Shedding light on the STAT3 small molecule inhibitor field

Abstract

STAT3 is one of the seven family members of the STAT transcription factor family. STAT3 has become a very attractive target for cancer therapy and other diseases. It has a prominent role in cancer development as well as progression. However, there are still no STAT3 inhibitors applied in the clinic. One of the underlying reasons might be the complicated regulation of STAT3 function. Not only do many signaling pathways converge on STAT3, it is also a redox sensitive transcription factor. Therefore, STAT3 activity is determined by a plethora of different intracellular and extracellular signals. STAT3 also affects many different cellular functions and has a role in each hallmark of cancer, either through its role as a transcription factor or through one of its diverse non-transcriptional functions. This thesis focuses on the STAT3 small molecule inhibitor field, by trying to further explore the mechanism of action of novel and widely used STAT3 inhibitors. In addition, we developed a new method to discover specific STAT3 inhibitors. Interestingly, we found that STAT3 was not targeted directly, but rather STAT3 is inactivated due to oxidation of cysteine residues on the protein.

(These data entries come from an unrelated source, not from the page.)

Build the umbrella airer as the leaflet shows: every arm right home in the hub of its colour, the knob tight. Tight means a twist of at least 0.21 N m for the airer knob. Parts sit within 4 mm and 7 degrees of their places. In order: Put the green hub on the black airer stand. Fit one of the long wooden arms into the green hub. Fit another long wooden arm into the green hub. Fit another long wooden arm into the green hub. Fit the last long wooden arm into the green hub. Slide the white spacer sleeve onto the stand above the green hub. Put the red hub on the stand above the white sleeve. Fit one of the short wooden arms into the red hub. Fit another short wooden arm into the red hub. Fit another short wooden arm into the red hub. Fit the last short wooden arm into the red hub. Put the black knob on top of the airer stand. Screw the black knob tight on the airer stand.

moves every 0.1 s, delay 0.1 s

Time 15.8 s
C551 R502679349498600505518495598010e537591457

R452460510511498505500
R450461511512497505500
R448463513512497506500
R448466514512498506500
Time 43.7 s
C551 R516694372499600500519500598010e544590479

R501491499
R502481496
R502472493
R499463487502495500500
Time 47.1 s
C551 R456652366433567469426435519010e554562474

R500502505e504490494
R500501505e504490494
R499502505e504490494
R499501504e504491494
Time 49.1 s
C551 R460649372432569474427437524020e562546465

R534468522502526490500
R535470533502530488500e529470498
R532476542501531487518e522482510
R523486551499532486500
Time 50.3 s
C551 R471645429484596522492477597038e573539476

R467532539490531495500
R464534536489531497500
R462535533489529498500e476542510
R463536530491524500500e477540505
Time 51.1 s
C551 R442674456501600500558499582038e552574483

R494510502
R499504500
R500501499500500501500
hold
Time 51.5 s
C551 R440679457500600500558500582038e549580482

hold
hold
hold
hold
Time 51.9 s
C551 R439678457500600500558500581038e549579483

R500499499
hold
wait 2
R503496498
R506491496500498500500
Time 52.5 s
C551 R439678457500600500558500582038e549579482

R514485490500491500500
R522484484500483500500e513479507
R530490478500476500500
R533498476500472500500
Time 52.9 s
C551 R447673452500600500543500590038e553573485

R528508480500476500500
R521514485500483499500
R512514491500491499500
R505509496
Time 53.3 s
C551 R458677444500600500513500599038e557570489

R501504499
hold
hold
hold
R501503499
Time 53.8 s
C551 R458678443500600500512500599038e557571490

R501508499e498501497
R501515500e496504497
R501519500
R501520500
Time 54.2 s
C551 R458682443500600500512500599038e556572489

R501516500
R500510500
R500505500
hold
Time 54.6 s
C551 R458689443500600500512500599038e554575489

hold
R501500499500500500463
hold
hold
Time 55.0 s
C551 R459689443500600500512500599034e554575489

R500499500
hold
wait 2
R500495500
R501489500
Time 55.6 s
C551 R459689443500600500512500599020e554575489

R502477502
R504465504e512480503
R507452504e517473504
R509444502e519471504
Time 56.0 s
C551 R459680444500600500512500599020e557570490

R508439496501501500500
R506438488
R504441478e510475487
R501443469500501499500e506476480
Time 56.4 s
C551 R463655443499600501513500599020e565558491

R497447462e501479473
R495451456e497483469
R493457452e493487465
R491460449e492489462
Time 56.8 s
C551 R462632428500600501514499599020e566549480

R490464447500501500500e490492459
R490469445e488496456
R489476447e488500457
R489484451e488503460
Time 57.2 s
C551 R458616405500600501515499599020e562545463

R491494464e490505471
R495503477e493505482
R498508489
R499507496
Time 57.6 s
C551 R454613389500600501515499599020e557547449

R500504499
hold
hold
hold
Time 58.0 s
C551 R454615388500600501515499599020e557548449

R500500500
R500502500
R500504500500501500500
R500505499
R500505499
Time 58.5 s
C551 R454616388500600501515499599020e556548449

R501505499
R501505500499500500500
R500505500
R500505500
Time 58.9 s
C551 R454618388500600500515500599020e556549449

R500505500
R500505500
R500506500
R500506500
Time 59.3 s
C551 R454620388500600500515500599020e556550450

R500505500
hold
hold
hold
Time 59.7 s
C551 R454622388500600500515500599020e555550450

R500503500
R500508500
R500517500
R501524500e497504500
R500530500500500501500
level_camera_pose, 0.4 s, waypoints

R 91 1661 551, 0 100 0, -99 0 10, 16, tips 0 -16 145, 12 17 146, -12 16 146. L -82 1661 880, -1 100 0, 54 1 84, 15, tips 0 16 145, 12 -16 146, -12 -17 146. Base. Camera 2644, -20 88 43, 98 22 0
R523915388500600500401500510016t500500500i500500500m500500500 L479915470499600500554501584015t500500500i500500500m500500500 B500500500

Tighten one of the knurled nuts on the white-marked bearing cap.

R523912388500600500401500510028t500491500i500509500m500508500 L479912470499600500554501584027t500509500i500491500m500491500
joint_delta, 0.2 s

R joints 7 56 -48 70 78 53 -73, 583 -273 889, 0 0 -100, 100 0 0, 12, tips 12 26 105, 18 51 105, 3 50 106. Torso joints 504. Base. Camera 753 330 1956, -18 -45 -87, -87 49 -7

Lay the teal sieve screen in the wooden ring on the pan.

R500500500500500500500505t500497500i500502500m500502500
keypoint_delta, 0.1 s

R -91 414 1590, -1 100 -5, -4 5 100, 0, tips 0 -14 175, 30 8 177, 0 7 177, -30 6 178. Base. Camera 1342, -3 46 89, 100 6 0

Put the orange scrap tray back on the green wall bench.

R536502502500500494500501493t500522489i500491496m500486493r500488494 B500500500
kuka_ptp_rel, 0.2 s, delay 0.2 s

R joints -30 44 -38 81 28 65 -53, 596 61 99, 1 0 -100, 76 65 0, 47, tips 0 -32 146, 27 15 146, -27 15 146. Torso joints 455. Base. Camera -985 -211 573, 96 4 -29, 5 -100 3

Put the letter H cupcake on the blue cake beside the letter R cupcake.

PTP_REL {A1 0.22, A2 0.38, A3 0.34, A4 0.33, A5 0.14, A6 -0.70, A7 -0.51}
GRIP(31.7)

In Paper I, we developed a cell-based high-throughput screening system to evaluate STAT3 transcriptional activity. This was used to screen 28.000 compounds, where after several additional screening steps four lead compounds were selected for further evaluation. All four compounds inhibited STAT3 transcriptional activity. Their mechanisms of action however appeared to be diverse. One compound, KI16, was found to preferentially inhibit STAT3 function compared to STAT1, and inhibited STAT3-driven phenotypes. In Paper II, we used differential scanning fluorimetry (DSF) to highlight some of the shortcomings of other in vitro STAT3 inhibitor methods. Two STAT3 protein truncations were used to evaluate SH2 domain binders of STAT3 as well as binding specificity of wellknown STAT3 small molecule inhibitors. Phosphopeptides were able to specifically bind to the STAT3 SH2 domain and increase protein thermal stability. While two small molecule inhibitors did not affect thermal stability of either truncation, two other small molecules, Stattic and BP1-102 decreased stability of both truncations. Which was an indication that both small molecules are not specific SH2 domain binders, but rather target STAT3 in multiple sites leading to its destabilization.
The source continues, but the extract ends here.